My clinical partner Diana and I were tasked with taking the vitals of our patient, J.R., first thing in the morning. The 18-year-old, schedule 1A cardiac transplant patient we were assigned meant that this was not going to be an easy day. My approach was very professional as I used my penlight to find the patient’s blood pressure cuff and inspect the safety measures of the dimly lit room at 7:15 a.m. With my free hand hiding the beam of light from my sleeping patient’s eyes, I searched around the bed for a mere second before I heard a voice from above saying, “Are you looking for this?” As J.R. handed me the blood pressure cuff that was wrapped around the left side rail of his bed it was clear to me that my second fear had just become realized.
Unfortunately, my initial visits with J.R. did not help alleviate my second fear at all. This was a patient who had been in and out of the hospital for heart issues since the day he was born, rattling off medical terminology as if they were names of his favorite pop stars: pacemaker; hypoplastic left heart syndrome; and open-heart surgery. Clearly, I wasn’t going to outsmart J.R. using fancy textbook words and techniques. This became abundantly clear on the second day of my clinicals when I tried to show him my fancy nursing tool kit including reflex hammer, tuning forks, and scissors, only to be met with a bewildered look from J.R. and a question, “Where’s your gown?” J.R. had acquired C. Diff in between our meetings, and I cannot think of another way that I could have looked more incompetent than not donning my isolation precautions before entering the room.

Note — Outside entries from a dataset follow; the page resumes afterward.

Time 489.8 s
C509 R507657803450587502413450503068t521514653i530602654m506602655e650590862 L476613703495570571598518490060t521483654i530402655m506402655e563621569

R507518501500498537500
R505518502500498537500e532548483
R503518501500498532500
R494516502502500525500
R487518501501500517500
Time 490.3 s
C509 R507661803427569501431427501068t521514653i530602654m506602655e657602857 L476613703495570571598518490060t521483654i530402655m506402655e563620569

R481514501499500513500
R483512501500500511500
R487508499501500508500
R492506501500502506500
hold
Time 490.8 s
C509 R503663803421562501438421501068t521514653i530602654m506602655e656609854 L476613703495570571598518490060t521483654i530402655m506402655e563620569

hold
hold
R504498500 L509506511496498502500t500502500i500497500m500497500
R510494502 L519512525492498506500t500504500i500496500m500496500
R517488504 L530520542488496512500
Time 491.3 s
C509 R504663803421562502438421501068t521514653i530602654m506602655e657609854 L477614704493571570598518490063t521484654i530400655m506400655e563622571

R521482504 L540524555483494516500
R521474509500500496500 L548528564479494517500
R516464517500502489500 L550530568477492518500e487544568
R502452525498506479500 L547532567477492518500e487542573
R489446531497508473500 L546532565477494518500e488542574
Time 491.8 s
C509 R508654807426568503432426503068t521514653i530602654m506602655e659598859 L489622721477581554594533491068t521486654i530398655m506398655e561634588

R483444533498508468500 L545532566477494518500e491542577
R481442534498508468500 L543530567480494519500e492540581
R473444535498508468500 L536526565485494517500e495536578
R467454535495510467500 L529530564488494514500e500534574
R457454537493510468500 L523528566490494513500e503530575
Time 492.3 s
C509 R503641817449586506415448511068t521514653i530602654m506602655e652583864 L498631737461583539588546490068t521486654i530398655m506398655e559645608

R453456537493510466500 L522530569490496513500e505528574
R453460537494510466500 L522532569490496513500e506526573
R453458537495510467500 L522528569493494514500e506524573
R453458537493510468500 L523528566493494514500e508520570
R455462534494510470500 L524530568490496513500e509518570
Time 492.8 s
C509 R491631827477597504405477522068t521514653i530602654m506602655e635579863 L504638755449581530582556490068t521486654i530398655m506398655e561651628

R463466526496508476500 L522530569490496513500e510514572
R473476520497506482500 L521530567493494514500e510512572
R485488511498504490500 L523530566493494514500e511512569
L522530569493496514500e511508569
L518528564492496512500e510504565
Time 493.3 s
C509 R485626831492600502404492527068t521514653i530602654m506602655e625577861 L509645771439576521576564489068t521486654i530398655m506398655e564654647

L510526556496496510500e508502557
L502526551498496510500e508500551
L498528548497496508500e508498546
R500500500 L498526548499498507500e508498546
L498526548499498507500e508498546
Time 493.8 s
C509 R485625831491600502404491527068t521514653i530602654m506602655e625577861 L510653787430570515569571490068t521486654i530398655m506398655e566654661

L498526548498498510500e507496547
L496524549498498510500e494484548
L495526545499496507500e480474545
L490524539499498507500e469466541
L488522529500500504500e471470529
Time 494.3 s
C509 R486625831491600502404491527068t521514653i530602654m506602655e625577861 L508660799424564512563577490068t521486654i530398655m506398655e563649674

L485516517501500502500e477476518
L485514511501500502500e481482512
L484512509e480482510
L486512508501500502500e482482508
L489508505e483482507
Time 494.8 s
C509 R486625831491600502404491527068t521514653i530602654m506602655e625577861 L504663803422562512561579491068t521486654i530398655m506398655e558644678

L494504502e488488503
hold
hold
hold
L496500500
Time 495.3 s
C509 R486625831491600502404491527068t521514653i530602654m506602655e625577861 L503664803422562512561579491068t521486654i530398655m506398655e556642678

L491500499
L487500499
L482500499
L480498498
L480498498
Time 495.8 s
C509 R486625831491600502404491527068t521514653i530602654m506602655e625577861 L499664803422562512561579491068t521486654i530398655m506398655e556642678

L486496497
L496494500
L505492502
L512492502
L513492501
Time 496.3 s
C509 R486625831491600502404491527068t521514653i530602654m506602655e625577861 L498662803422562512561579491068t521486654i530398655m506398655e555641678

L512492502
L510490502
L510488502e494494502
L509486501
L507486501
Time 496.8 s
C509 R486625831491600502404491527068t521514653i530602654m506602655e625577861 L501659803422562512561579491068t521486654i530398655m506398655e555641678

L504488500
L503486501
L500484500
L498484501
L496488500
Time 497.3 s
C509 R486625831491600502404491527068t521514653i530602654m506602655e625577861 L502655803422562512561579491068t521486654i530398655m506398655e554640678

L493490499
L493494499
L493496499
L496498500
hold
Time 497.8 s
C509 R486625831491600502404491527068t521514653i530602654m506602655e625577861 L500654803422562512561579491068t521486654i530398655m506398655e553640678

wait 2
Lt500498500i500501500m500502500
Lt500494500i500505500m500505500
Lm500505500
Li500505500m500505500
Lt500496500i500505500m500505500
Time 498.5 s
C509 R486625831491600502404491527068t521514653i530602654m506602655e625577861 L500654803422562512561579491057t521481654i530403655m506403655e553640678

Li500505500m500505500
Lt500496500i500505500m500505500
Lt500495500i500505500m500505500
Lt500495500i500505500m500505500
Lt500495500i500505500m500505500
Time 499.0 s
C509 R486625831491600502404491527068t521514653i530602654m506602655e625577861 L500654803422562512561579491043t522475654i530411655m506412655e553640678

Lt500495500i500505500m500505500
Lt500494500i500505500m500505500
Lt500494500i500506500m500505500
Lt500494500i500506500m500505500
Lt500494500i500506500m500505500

What I was left with was my first fear, finding common ground with my patient. I asked J.R. about his hobbies and learned how cooking was one of his passions. He told me how he planned on attending culinary school once he was out of the hospital, returning to his hometown in Long Island, and opening a casual dining style Mexican restaurant. This felt like progress. Still, there was a sense of detachment in our conversation. Even though J.R. was divulging all this information about himself, he constantly looked towards the entrance of his room, watching everyone walk by as if he longed to be outside with them. It was then that I began thinking about the social aspect of J.R.’s day.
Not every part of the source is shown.